Writing a weekly column about inspiring people taps into joy.
When I first thought about doing a column, I met with old chum David Crumm. (“Colleague” would be the more accurate term, but I can’t resist the rhyme.) David ran an online website, Read the Spirit, focused on matters involving spirituality and health care. With my interest in both, David encouraged me to publish with him. I’ve been doing so for five years now. Happily.
Only once has David turned down a column I wrote. It was political in nature, he said, and if he ran my point of view, he’d have to run the opposing view. Other than that, David gives me the freedom to write what I want, when and how I want. His few edits are (mostly!) appreciated. Writers may come off as confident, but down deep we’re as insecure as anyone else. When I turn in a column, David, a writer himself, always has something nice to say.
I seek out people and stories that inspire me. When my heart beats a little faster, I know I’m on to something. I’ll wait patiently in a conversation for that nugget, that angle that stirs me. The stories are out there. It’s my job to find them.
I’m reading a memoir by Alan Zweibel, an original writer for Saturday Night Live, a BFF of Gilda Radner, humorist author and playwright. (He collaborated with Billy Crystal on the Tony Award-winning play 700 Sundays.)
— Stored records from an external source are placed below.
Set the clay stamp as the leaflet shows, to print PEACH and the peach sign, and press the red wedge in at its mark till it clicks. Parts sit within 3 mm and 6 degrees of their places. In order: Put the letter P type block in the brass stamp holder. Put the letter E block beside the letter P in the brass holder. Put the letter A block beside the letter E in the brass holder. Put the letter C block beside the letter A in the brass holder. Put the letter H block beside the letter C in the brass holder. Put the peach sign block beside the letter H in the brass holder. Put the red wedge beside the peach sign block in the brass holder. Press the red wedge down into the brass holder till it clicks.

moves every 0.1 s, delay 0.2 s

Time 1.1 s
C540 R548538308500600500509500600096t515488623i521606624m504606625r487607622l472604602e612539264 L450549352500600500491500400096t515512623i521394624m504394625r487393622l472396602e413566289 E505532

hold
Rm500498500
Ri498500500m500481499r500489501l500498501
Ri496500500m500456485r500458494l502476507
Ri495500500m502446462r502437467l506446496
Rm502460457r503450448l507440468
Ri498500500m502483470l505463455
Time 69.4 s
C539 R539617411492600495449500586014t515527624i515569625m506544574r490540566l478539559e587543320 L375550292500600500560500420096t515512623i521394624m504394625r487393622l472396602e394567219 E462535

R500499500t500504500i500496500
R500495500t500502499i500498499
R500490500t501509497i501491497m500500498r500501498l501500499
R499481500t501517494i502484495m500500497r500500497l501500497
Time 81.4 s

In Laugh Lines, Zweibel recalls working with Eric Clapton (“Layla,” etc.) to score a movie Zweibel co-wrote. In the recording studio, Clapton sat watching a scene play and replay, each time plucking a few more notes on his guitar. After several repetitions, Clapton’s song was complete.
“WTF was that?” Zweibel asked Clapton.
“Was what?” he said, laughing.
“You just wrote a song right in front of me.”
“No, I didn’t.”
“But I saw you…”
“Those songs are out there,” he said, gesturing skyward. “The tunes, the melodies. All I do is channel them.”
That’s how I feel about the columns I write. I just need to tune in. The stories are out there.
Having finished my pandemic project, writing a book about the Detroit’s first avant garde art movement, I was happy to be back with my first column in about a year, on classic race car driver David Porter. I got a special kick out of David Crumm’s welcome back message.
Several years ago, Burton and I attended a Cowboy Poetry Gathering in Elko, Nevada. Before Burton’s recent health challenge, he was a fine photographer. In Elko, we attended a workshop with a renowned Western photographer. A young man in the audience raised his hand. He was starting out as a professional photographer, he said, and wanted some advice.
The response was profound. The well-known photographer said, “You have to fall in love with your subject.”
Sometime later, I realized that advice applies to me. I fall a little bit in love with every subject about whom I write. My capacity for love is as boundless as my curiosity.
So I was delighted with David Crumm’s Welcome Back message in which he described my columns as “stories of wonderment and hope.” David observes I’ve published 273 stories for 1,000s of readers and says, “An All-time Favorite Returns.”
Stories of wonderment and hope. I never thought to describe my columns that way. But that’s just what I seek to convey.
With bad news dominating the media these days, Read the Spirit consistently offers a more optimistic, humane, connected point of view. I’m honored to be part of that, to share a weekly jolt of joy. Thanks, David and Co. at RTS. And thanks to my subjects and readers for the opportunity.
It’s true you are full of both and I love you do it !
Suzy and David: You make a great pair — author and editor. Keep ’em coming! We need the humor and the inspiration and there are plenty of stories out there just looking for you and waiting their turn!
And you remain an all time favorite subject! Thanks for the comment, Karen. Miss you on this coast!